CanSino Biologics Inc. announced that the National Medical Products Administration (the "NMPA") of the People's Republic of China has recently granted a notice of acceptance to the Company's new drug application for registration and marketing of domestic manufactured drugs for its 13-Valent pneumococcal conjugate vaccine (CRM197, TT Vector) (the "PCV13i") developed by the Company. PCV13i adopts a covalent combination of polysaccharide antigens and carrier proteins. After the polysac Charide antigens are linked to the carrier proteins, the polysaccharide can be converted into T cells dependent antigens, which not only induces a high level of specific antibodies in infants and young children under 2 years old, but also generates memory B cells to produce immune memory.
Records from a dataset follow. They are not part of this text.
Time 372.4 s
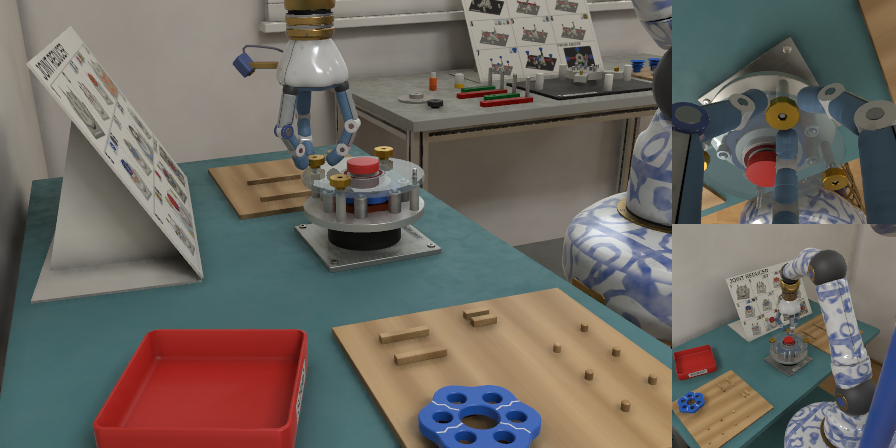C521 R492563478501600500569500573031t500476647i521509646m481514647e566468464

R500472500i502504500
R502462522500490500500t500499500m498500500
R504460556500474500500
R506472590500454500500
Meanwhile, the Company adopts double vector technology which can reduce the immunosuppression to immunogenicity when co-injecting with other vaccines. In terms of production technology, the Company has adopted a safer production process, with animal-free culture medium as the fermentation medium, reducing risks from animal-derived biological factors and avoiding the toxicity residue from traditional purification process by phenol method. After the acceptance of drug registration application for PCV13i with NMPA, PCV13i shall be subject to the procedures of technical evaluation, clinical trial onsite inspection and production site inspection, and will be commercialized only after obtaining the new drug application (the "NDA") approval and lot release approval.

The progress of the evaluation and approval of PCV13i and the date of obtaining the NDA approval are subject to uncertainties. Upon the commercialization of PCV13i, it will have a positive impact on the operating results, enrich the pipeline and further enhance the competitiveness of the Company.